Finally, through the analysis of the Tweetorial and discussions during the Hangout I began to suspect that I look at the data perhaps somewhat differently. It was raised that the data privileged quantity over quality and it was clear that in the data sets those who shout loudest and most often win the day.
The data will never be simply numbers to me, I will always want to analyse thinking of the humans as the nodes, joining and connecting. Maybe lots but maybe less, like the organic nature of a tree with many branches and buds, as the ‘visible’, roots and seeds as the ‘invisible‘. I still believe our networks are too complex to be reduced to this binary referred to in Knox (2014).
At the beginning of the week I focused on looking around to get some basics about Learning Analytics (LA), adding links to the HEA and Jisc for example. Overall in general I got the sense that the advantages of LA for the learner was for the institution to be able to provide support and guidance. The proof of this seemed to be increased retention.
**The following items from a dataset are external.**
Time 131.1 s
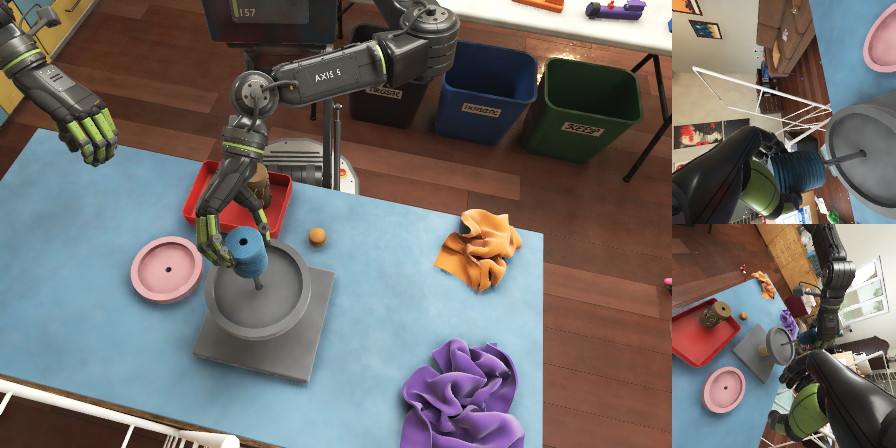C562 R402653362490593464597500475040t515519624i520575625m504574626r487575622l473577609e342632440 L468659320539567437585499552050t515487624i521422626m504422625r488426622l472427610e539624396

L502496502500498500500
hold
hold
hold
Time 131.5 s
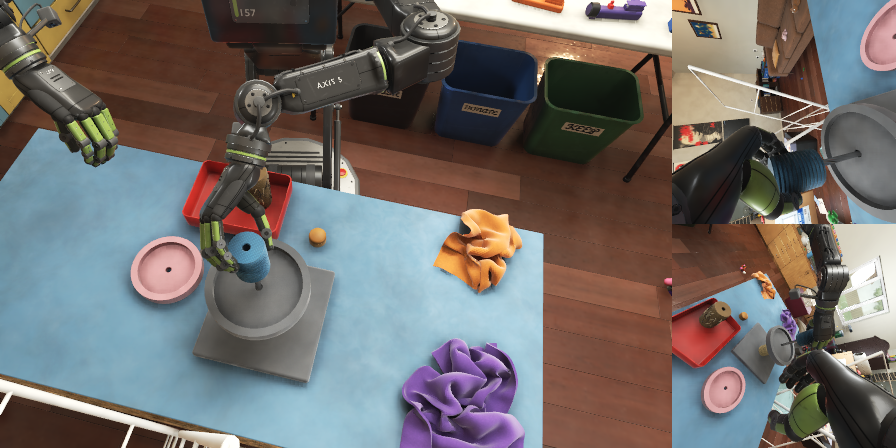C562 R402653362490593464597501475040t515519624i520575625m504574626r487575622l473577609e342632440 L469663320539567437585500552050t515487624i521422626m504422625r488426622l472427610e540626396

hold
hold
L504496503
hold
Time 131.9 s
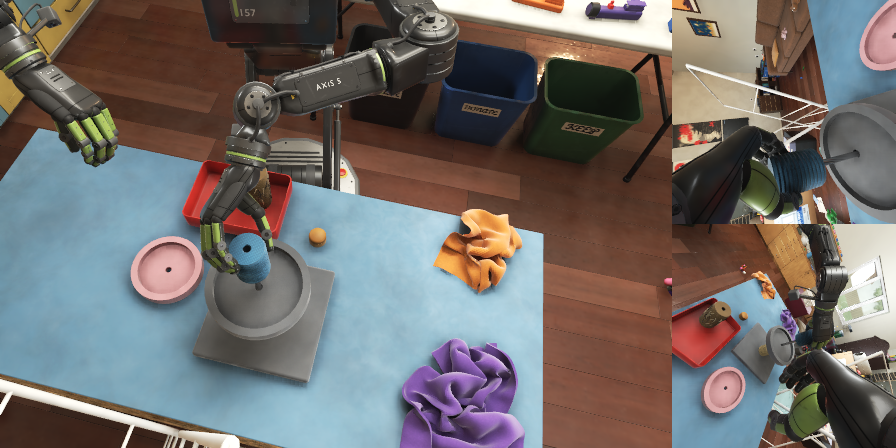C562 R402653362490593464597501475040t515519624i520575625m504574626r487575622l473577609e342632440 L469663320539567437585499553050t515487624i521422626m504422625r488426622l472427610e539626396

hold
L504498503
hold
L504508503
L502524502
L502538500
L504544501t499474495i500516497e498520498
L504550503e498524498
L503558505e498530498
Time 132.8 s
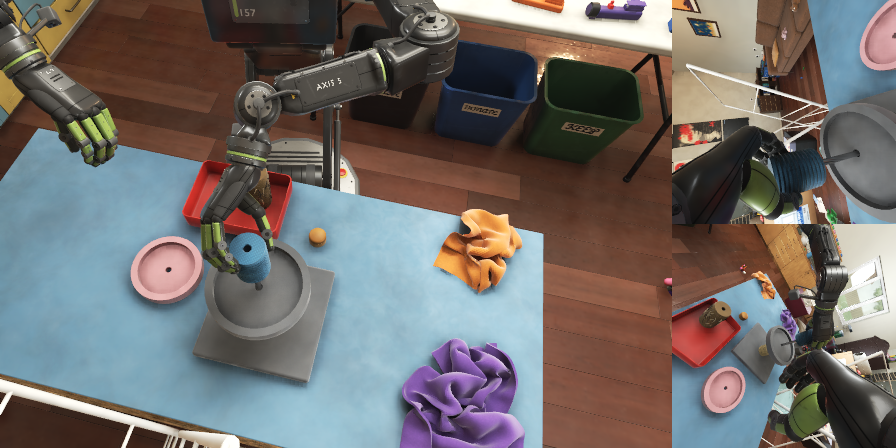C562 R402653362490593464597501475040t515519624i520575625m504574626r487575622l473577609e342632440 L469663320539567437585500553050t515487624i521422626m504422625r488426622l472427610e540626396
However, I then explored many examples of algorithms gone wrong and the human impact of this.
I have been a LA sceptic without having an in-depth knowledge on the topic and I was quite surprised that during the tutorial many shared my cynicism and highlighted the need for more qualitative and contextualised analysis.
As education has higher and higher student numbers and fewer teachers LA is yet another way to solve this problem – I tried to show this on my image – but I don’t believe that it will. In any conversation I have ever had with others LA is always framed in terms of surveillance. Essentially, ‘we need to track our content to prove student didn’t engage’. Every time I ask why. ‘Proving’ the student has clicked on content is absolutely no proof of engagement. Only a human making contact, face to face or virtual, can deduce this and know if the student is having problems or is simply working at their own pace and timetable. I added my own annotated LARC report to help me frame this.
In addition, there is also the issue of ethics around the collection and analysis of all this ‘big data’ and I tried to highlight this by including the blog post by Lorna Campbell who tried to question a software company on its collection of data policies.
I ended the week by including a Storify and a TAGS Explorer map of the, very informative and enjoyable, Tweetorial as I tried to visualise the conversation as this helps me see past the numbers.
Another week has flown past before I feel I have truly got to grips with it. I am a bit stuck in a ‘catch up one week at the start of the next‘ loop. I really enjoyed looking at and commenting on quite a few ethnographies, but made myself move on mid-week. However, I did add Pocket to IFTTT!
Trying to make sense of algorithms was worrying as I am definitely out of my comfort zone with numbers never mind big numbers. I began by watching some instructive talks and videos.
Despite my focus on my YouTube algorithm exercise the main element that has come through my week is yet again online community. On Twitter I spotted a good article about Google and education and this started a conversation about community and sharing and it turned out to be very circular indeed.
The Tweet from Amanda Taylor re article in the Conversation, author, Ibrar Bhatt brought algorithms and/vs serendipity to life: Amanda in Lancaster University, worked in Queen’s previously, Ibrar wrote article whilst at Lancaster University, now works at Queen’s in a different department from me. When I first retweeted the article I had no idea where Amanda was located or anything about the author so discovering such close network nodes showed me how algorithms are at play without me even realising, as I have no recollection of how I came to follow Amanda in the first place.
Lastly, as the week closes I am again thinking on the paradox of Higher Education’s continual resistance to change whilst simultaneously lauding technological innovations as potentially disruptive. Each time change is slow and minimal with a focus on administrative benefits rather than the learning experience. The virtual learning environment, VLE, is an ever present piece of evidence of this.
There you go Jeremy, proof I act on your feedback – word count under 300!
I have tried to pull all of the different elements of my week into a single video artefact: readings, audio produced in part by algorithms, visuals generated by algorithm alongside the algorithmic generated YouTube recommendations for me. The final curated video displays the human aspects behind the numbers.